Research output: Contribution to journalArticlepeer-review

354 Scopus citations


Objective: To describe the obstacles encountered when attempting to answer doctors' questions with evidence. Design: Qualitative study. Setting: General practices in Iowa. Participants: 9 academic generalist doctors, 14 family doctors, and 2 medical librarians. Main outcome measure: A taxonomy of obstacles encountered while searching for evidence based answers to doctors' questions.
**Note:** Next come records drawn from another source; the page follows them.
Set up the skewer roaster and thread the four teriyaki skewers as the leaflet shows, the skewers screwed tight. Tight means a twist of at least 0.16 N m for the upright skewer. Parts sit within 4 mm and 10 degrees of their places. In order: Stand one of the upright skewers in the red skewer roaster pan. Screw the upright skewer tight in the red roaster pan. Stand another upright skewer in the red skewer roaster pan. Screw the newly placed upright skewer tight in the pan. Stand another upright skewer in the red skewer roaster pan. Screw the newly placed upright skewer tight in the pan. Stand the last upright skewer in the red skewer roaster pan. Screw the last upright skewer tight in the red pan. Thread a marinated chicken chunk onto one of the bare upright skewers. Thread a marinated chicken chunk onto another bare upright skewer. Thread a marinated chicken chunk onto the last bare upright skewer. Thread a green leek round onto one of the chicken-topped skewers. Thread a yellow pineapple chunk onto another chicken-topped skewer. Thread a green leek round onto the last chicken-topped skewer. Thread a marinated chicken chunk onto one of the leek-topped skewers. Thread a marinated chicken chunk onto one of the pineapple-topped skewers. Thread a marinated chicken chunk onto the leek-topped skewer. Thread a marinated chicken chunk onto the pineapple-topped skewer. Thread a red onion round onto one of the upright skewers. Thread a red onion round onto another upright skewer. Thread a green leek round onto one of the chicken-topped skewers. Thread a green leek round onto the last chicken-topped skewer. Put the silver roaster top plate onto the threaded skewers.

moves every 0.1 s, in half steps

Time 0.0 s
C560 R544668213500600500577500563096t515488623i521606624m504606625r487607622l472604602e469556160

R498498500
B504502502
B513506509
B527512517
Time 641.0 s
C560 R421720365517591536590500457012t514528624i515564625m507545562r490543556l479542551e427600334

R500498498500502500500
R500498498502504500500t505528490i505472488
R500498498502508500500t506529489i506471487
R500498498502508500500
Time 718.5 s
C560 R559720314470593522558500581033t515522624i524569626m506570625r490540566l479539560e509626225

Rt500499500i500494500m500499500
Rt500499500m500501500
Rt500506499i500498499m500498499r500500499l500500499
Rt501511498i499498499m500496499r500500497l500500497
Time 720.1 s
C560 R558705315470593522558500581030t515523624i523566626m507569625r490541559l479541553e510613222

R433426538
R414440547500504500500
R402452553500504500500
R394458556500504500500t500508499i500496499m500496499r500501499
Results: 59 obstacles were encountered and organised according to the five steps in asking and answering questions: recognise a gap in knowledge, formulate a question, search for relevant information, formulate an answer, and use the answer to direct patient care. Six obstacles were considered particularly salient by the investigators and practising doctors: the excessive time required to find information; difficulty modifying the original question, which was often vague and open to interpretation; difficulty selecting an optimal strategy to search for information; failure of a seemingly appropriate resource to cover the topic; uncertainty about how to know when all the relevant evidence has been found so that the search can stop; and inadequate synthesis of multiple bits of evidence into a clinically useful statement. Conclusions: Many obstacles are encountered when asking and answering questions about how to care for patients. Addressing these obstacles could lead to better patient care by improving clinically oriented information resources.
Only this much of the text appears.